If there is a standard posix function that is not yet wrapped in os, you
can propose its addition. But some research to see has widespread and
actually standardized it is.

--
Terry Jan Reedy

Guido van Rossum

unread,
Jul 21, 2012, 4:35:21 PM7/21/12
to Terry Reedy, python...@python.org
On Sat, Jul 21, 2012 at 12:35 PM, Terry Reedy <tjr...@udel.edu> wrote:
> On 7/21/2012 2:59 PM, Matt Chaput wrote:
>>
>> I wish Python binary file objects had an atomic seek-read method, so
>> I wouldn't have to perform my own locking everywhere to prevent other
>> threads from moving the file pointer between seek and read.
>
>
> If you are reading a file from multiple threads, I suggest you write your
> own seek_and_read_with_locks function that does exactly what you need in one
> place. Or add a .readx method to a subclass.
>
>
>> Is this something that can be bubbled up from the underlying
>> platform? I think the Linux C equivalent is pread.
>
> If there is a standard posix function that is not yet wrapped in os, you can
> propose its addition. But some research to see has widespread and actually
> standardized it is.

"man pread" on OS/X suggests it exists there too. I presume the use
case is to have a large data file open for reading by multiple
threads.
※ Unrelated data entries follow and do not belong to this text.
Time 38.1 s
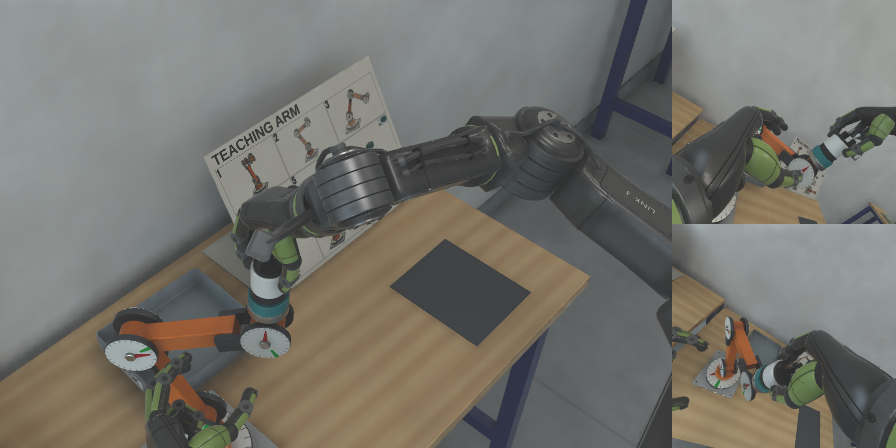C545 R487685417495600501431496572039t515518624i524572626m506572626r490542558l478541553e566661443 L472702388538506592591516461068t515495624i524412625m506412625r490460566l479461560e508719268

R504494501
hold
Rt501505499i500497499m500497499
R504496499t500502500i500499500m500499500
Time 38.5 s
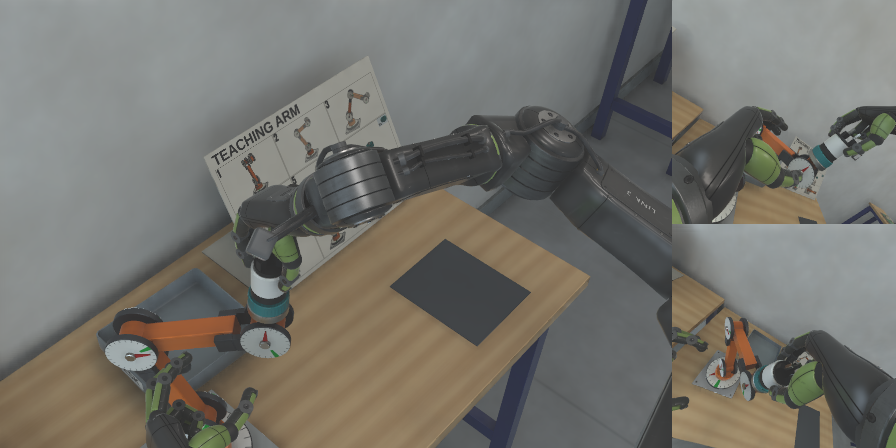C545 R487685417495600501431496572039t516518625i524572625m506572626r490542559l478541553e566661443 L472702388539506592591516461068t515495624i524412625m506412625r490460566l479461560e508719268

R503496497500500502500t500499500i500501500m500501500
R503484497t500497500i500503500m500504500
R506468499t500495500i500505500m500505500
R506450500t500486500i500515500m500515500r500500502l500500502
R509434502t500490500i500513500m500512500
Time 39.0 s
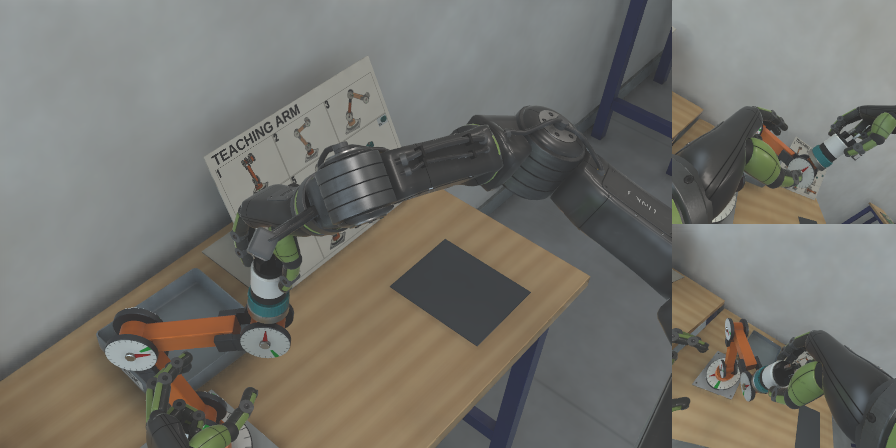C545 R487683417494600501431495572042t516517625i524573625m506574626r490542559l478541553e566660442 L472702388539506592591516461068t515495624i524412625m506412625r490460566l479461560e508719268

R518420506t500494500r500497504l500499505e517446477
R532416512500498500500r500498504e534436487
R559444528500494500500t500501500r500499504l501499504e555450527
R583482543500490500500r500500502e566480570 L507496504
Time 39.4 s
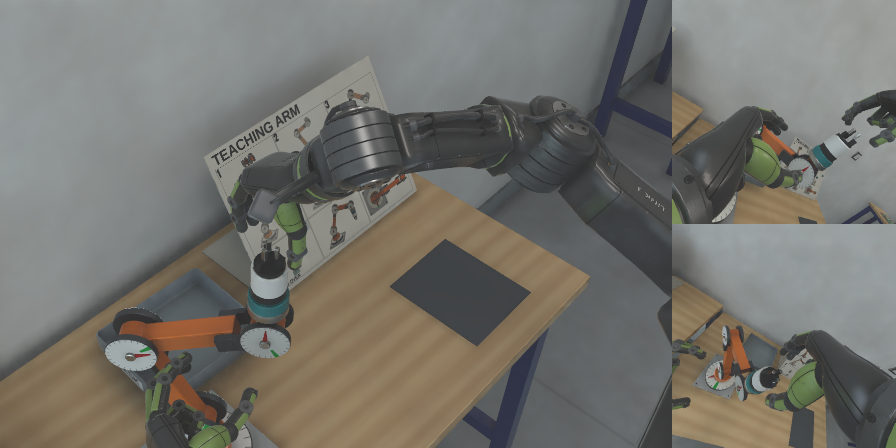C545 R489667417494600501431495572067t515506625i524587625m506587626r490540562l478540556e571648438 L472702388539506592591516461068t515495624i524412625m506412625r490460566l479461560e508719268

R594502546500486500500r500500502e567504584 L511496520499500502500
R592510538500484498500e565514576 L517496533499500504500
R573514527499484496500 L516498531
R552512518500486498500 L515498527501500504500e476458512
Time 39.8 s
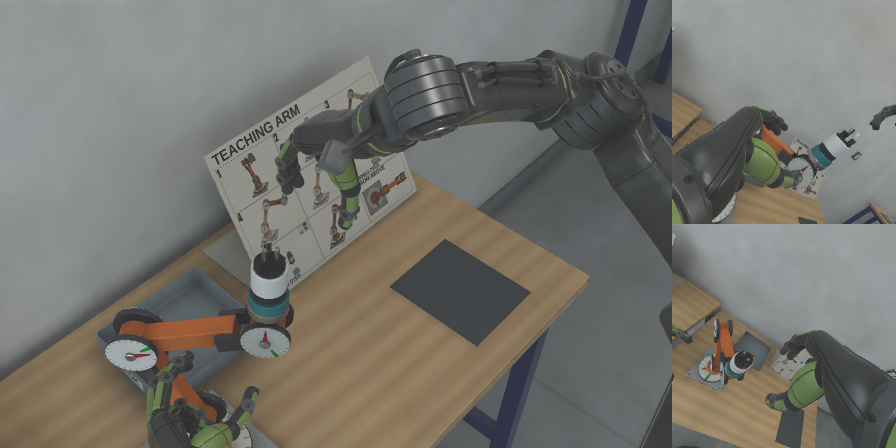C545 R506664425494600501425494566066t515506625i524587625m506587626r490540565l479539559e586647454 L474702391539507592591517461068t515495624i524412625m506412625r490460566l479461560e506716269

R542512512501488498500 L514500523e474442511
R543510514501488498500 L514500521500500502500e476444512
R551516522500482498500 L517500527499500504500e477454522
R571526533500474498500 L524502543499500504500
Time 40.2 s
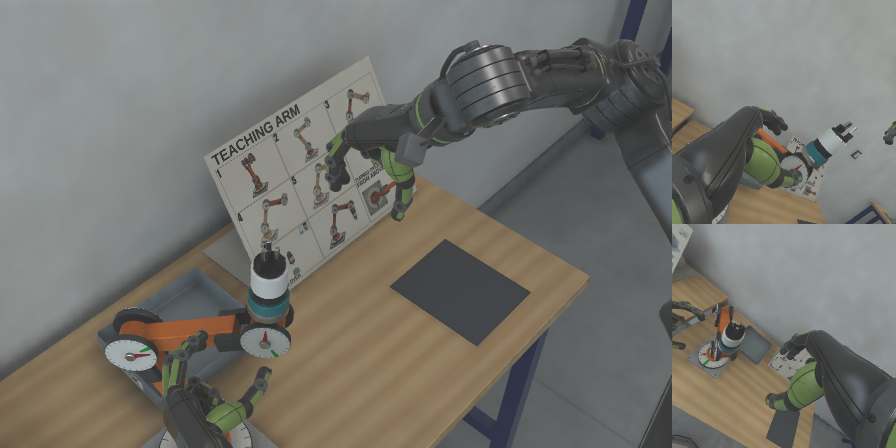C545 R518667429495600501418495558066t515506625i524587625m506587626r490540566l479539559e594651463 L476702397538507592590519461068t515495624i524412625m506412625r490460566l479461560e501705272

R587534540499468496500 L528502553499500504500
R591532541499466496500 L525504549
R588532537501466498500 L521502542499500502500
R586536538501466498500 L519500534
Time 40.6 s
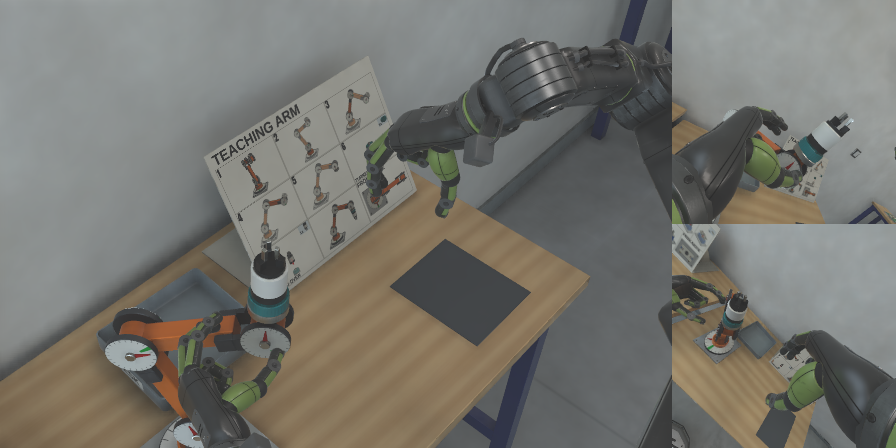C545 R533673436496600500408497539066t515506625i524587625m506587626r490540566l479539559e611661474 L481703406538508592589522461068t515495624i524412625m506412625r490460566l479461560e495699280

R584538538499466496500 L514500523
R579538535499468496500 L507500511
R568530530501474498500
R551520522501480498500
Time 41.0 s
This is a reasonable use case and it makes some sense to
extend our binary readable streams (buffered and unbuffered) with an
API for this purpose.

However, it's probably just efficient to just have a separate open
stream per thread -- I doubt that open file descriptors are scarcer
resources than threads, and I presume the kernel will happily share
any buffering it does on behalf of multiple open files referencing the
same file. If you're worried about the buffer space, the default
buffer size is 8K, which is hardly worth mentioning compared to the
default thread stack allocation. Depending on your use case you may
get away with an unbuffered stream just fine.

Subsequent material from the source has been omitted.